子を持って知る、なんとかっていうんだけど。

   「おかん、大変や。たいへんや。」いうて。

  子育てが始まって。やっと、親のありがたさに、気が付いたんだって。

   笑うでしょ。おとうさん。

  そういう私も。おとうさんが、いなくなって。はじめて、

   おとうさんの、有り難さに、気づかされれて、いるんだもの。

   息子のこと、笑えないよねえ。おとうさん。

  きのうも。ちょっと、甘いものでも、作ろうかと。始めたのは、いいんだけど。

   台所にある、あの量りで、はかろうとしたら。どうも、おかしいんだよね。

   もしやと、思って。電池を入れ替えたら。ちゃんと、なりましたよ。おとうさん。

  また。おとうさんに、助けられましたよね。おとうさん。

   引き出しの中に。ちゃんと、替えの電池を、入れていてくれて、いたんだものね。

   「おまえは。その時にならんと。・・・・」いうて。

   「困った、こまった。どうしよう。」って。

   さわいでいる、わたしを。横目でみながら。  

   「ほら。これを、使えって。」

  買い置きの物を、おとうさん、自分の机の、引き出しから。よく、だしてくれてたよね。

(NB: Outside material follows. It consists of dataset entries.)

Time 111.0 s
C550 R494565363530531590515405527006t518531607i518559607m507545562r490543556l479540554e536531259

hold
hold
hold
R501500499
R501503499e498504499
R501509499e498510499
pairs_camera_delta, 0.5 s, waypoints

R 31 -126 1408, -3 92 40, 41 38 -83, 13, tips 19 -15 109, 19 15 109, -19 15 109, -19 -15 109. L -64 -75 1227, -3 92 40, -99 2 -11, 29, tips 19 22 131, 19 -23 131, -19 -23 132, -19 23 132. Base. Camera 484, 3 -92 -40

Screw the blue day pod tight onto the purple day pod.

   そう、思って。見たら。やっぱり、ありましたよ。おとうさん。

  そういえば。車のキーの電池。あの時だってねえ。

   入退院の、最中だったのに。

   「おとうさん。カギ、使われへん。」いうたら。

   「電池買うて来い。」いうて。

  入れ替えて、くれたんだよね。そして。

   「もう、一本、あるじゃろう。」いうから。

   「こっちは。まだ、大丈夫つかえるよ。」いうたら、

   「ついでに。替えといた方がええ。」いうて。

   交換しといて、くれたんだよね。

  おかげで。片方のカギ。どっかに、置いてて。

   「さてさて、どこだっけ。」って。慌てなくて、すむんだよね。

   すぐには、困らないんだよ。もう一本、あるからね。おとうさん。

  今さらながらに。

   おとうさんの、ありがたさを。思い知らされているのは。息子だけでは、ありませんよ。

   私もですよ。    ねえ、おとうさん。